Homogeneity Bias as Differential Sampling Uncertainty in Language Models
- URL: http://arxiv.org/abs/2501.19337v1
- Date: Fri, 31 Jan 2025 17:36:12 GMT
- Title: Homogeneity Bias as Differential Sampling Uncertainty in Language Models
- Authors: Messi H. J. Lee, Soyeon Jeon,
- Abstract summary: Large Language Models (LLMs) and Vision-Language Models (VLMs) represent marginalized groups more homogeneously than dominant groups.<n>We propose that this bias emerges from systematic differences in the probability distributions from which tokens are sampled at inference-time.
- Score: 0.0
- License: http://creativecommons.org/licenses/by-nc-nd/4.0/
- Abstract: Prior research show that Large Language Models (LLMs) and Vision-Language Models (VLMs) represent marginalized groups more homogeneously than dominant groups.
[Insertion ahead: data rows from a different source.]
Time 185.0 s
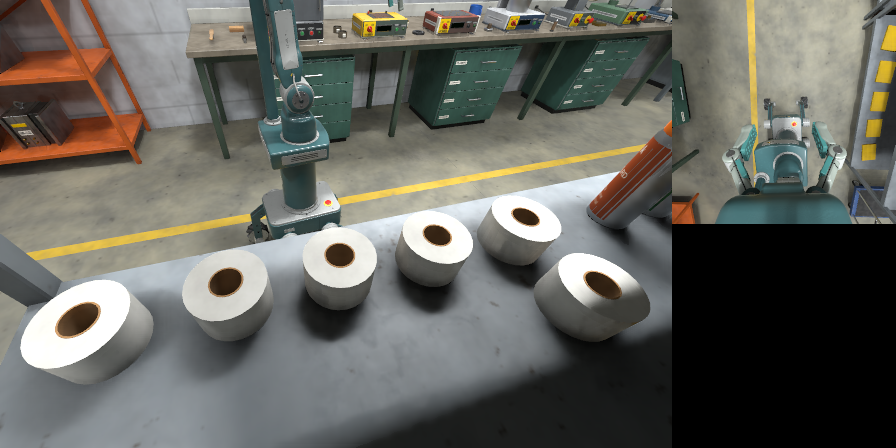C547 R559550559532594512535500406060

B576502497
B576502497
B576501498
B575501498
However, the mechanisms underlying this homogeneity bias remain relatively unexplored. We propose that this bias emerges from systematic differences in the probability distributions from which tokens are sampled at inference-time. Analyzing three measures of uncertainty in token sampling distributions-entropy, perplexity, and probability of differentiation-we find that in some models, specifically GPT-4 Turbo and Llama-3.2, tokens are sampled more deterministically when generating texts about marginalized groups (i.e., Black Americans and women) compared to their dominant group counterparts (i.e., White Americans and men). While these findings may help explain homogeneity bias in certain models, the patterns did not replicate across all VLMs tested, suggesting multiple mechanisms may contribute to homogeneity bias in AI.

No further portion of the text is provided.